The significant difference here is where to lay “the boss” MSG, on top of kitchen shelf or in an occasionally dark corner. Japanese and Italian have been using canned food but they understand those are not standards of health. What MSG and other artificial seasoning can provide is convenience but not true cuisine.


Crabmeat soup at RyuGin restaurant, where received 3 star Michelin, without MSG or artificial seasoning.

Japanese or Italian would not concern whether they should use MSG or other seasonings simply because they have had all natural and healthy products. They rather use sea salt, sugar, and fermented products as cheese to taste.

In similarity, a French chef would boil bones, vegetables, and dried seafood to make broth, and numerous spices to enrich their dishes.

A gourmet would differentiate which broth was made from beef bones and which was made from chicken bones. He could tell the final taste from given ingredients, and if he were passionate enough, he would have a chance to look into creative minds of the cooks and discover their skillful techniques.

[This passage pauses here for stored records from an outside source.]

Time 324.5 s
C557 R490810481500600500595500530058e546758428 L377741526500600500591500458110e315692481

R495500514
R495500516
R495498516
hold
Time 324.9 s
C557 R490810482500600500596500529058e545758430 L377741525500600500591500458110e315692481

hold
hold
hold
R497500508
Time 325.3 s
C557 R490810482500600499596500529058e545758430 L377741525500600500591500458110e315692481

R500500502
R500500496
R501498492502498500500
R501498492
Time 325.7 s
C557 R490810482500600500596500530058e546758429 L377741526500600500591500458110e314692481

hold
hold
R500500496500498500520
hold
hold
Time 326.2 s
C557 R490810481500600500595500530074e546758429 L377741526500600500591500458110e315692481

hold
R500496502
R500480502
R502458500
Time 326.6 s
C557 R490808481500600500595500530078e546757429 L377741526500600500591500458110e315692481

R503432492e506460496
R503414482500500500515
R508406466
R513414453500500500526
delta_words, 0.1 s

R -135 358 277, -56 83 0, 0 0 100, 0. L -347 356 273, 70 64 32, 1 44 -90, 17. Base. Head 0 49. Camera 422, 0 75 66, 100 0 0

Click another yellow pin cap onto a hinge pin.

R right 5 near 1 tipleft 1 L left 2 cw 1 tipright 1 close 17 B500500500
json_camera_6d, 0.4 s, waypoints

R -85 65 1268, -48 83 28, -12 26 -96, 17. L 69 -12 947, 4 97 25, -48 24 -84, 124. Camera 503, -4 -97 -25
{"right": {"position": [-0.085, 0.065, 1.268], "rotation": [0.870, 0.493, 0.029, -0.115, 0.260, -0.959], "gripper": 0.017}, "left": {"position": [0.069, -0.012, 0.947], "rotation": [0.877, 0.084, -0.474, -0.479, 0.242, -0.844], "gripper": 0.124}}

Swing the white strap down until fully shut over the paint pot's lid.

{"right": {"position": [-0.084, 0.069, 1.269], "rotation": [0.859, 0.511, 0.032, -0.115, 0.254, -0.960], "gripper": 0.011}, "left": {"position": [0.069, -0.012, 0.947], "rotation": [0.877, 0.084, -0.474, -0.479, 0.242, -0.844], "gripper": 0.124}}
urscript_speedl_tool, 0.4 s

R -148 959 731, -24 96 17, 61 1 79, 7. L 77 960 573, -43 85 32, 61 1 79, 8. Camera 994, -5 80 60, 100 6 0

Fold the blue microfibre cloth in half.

“The Boss” MSG should hide in industrial food or processed food on supermarket shells. It should not be in household kitchen or a classy restaurant with elite cuisine, which can represent a national culinary culture.

A true cuisine must be where chefs cook with passion and enthusiasm. A true chef must use up their skills and mind to create dainty dishes and must not depend on synthetic chemicals.

Once there was a European chef told me that he had travelled to China to learn Chinese cuisine but all he could see were artificial seasonings with all-you-can-think-of flavors. So disappointed, he had moved to Viet Nam to learn our cuisine. Couldn’t say how embarrassed I was when most Vietnamese also have been using those bossy artificial powders.